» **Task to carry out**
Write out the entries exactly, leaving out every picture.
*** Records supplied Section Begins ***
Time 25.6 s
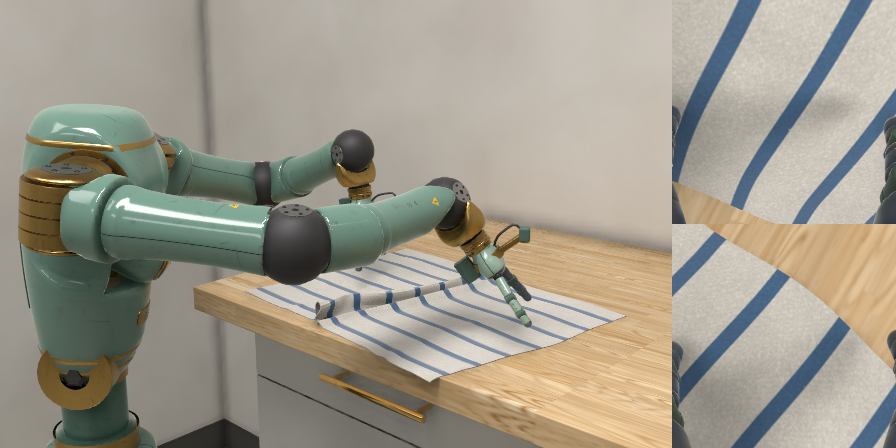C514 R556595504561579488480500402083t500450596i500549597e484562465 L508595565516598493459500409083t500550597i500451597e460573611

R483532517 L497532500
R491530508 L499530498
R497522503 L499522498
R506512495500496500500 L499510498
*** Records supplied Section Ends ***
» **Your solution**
Time 25.6 s
C514 R556595504561579488480500402083t500450596i500549597e484562465 L508595565516598493459500409083t500550597i500451597e460573611

R483532517 L497532500
R491530508 L499530498
R497522503 L499522498
R506512495500496500500 L499510498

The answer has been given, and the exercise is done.